Next, the details of the radio reception device 1 will be described with reference to FIG. 2.

The first tuner 10 is for receiving from a specific receiving station (hereinafter, referred to as “receiving station”) that a listener desires to listen to. The first BPF 11 passes all the frequency bands of the FM radio broadcasting (for example, 76.0 MHz to 109.0 MHz) out of high frequency signals output from the antenna 2. The first high-frequency amplifier 12 amplifies the high frequency signals that have passed through the first BPF 11 with a gain controlled by the gain control unit 44. The first detection unit 13 detects the high frequency signals amplified by the first high-frequency amplifier 12, on the basis of the frequency of a receiving station on which an instruction is given by the frequency control unit 45, and outputs a signal of the receiving station. The first AD conversion unit 14 converts the signal of the receiving station into a digital signal and outputs the signal to the FM demodulation unit 31.

The FM demodulation unit 31 performs demodulation processing on the digital signal of the receiving station that is output from the first AD conversion unit 14, and outputs a stereo composite signal. The stereo demodulation unit 32 performs demodulation processing using the stereo composite signal output from the FM demodulation unit 31, and outputs an audio signal of a right channel and an audio signal of a left channel.

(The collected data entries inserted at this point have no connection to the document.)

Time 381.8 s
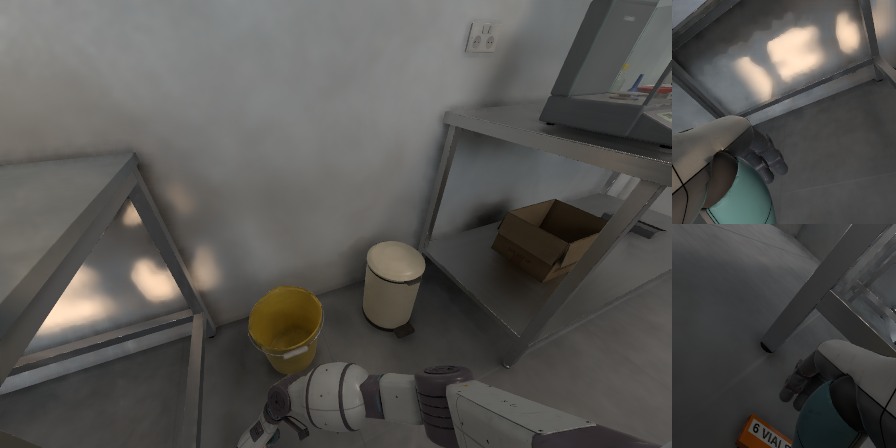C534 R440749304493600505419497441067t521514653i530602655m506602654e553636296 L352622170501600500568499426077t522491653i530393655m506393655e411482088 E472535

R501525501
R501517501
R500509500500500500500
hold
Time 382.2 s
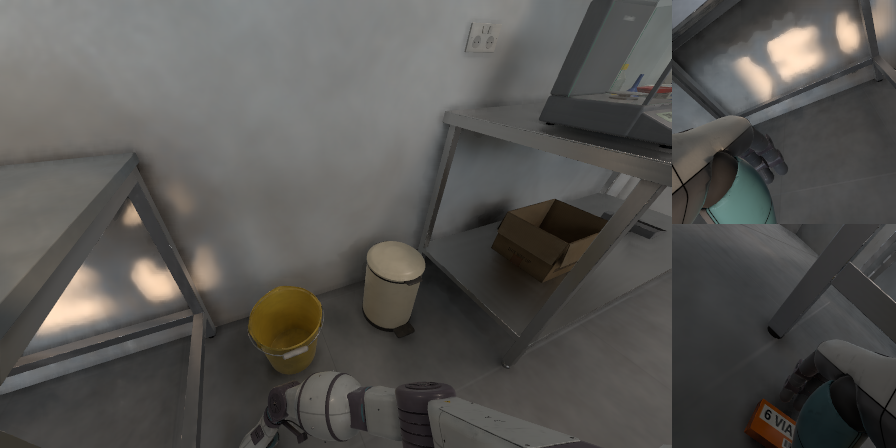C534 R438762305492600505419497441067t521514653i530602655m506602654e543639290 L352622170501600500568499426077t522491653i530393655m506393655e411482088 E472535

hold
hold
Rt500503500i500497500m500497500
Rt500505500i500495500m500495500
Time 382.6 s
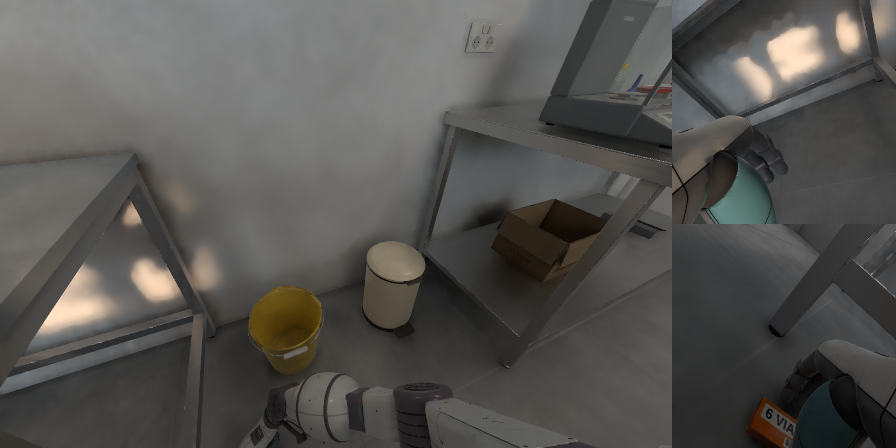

The DA conversion unit 33 converts the audio signal of the right channel and the audio signal of the left channel into analog signals, and outputs the analog signals to the low-frequency amplifier 3.

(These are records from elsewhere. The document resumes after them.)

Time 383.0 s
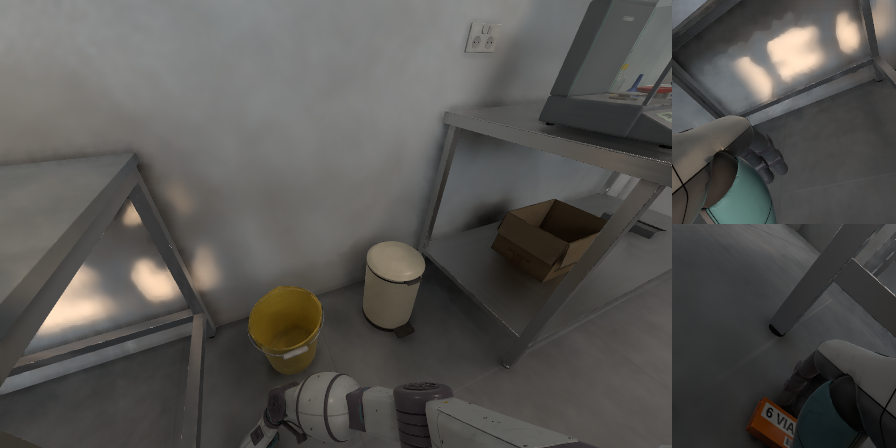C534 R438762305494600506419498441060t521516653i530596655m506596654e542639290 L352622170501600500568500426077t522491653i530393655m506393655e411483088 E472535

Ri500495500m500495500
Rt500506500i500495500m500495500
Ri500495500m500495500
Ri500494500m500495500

The second tuner 20 is for repeating a search for grasping the radio wave condition of all the frequency bands of the FM radio broadcasting and creating a database. The second BPF 21 passes all the frequency bands of the FM radio broadcasting out of high frequency signals output from the antenna 2. The second high-frequency amplifier 22 amplifies the high frequency signals that have passed through the second BPF 21 with a gain controlled by the gain control unit 44. The second detection unit 23 detects the high frequency signals amplified by the second high-frequency amplifier 22, on the basis of the frequency to be searched for on which an instruction is given by the frequency control unit 45, and outputs a signal of the frequency to be searched for. The second AD conversion unit 24 converts the signal of the frequency to be searched for into a digital signal, and outputs the digital signal to the data processing unit 34.

The data processing unit 34 stores, in the storage unit 41, the electric field level of the signal of the frequency to be searched for that is output from the second AD conversion unit 24. The data processing unit 34 generates a database, by storing the electric field levels of all frequency bands in the storage unit 41.

The storage unit 41 stores a database which is generated by the data processing unit 34 and which represents the electric field level of each frequency of all the frequency bands of the FM radio broadcasting. The storage unit 41 also stores, in advance, both information on the reference electric field level at which no intermodulation interference of third-order distortion occurs, and which is set on the basis of the output saturation characteristics of the first high-frequency amplifier 12, and information on the lowest electric field level at which the audio quality can be ensured.

FIG. 3 is a graph illustrating the output saturation characteristics of the first high-frequency amplifier 12. Value Pin on the horizontal axis represents the electric field level of a high frequency signal input from the antenna 2 to the first high-frequency amplifier 12 (hereinafter referred to as “input level”), and value Pout on the vertical axis represents the electric field level of a high frequency signal output by the first high-frequency amplifier 12 (hereinafter referred to as “output level”). An output level 50 for the input level of the receiving station increases linearly up to Pi as and is saturated above that value.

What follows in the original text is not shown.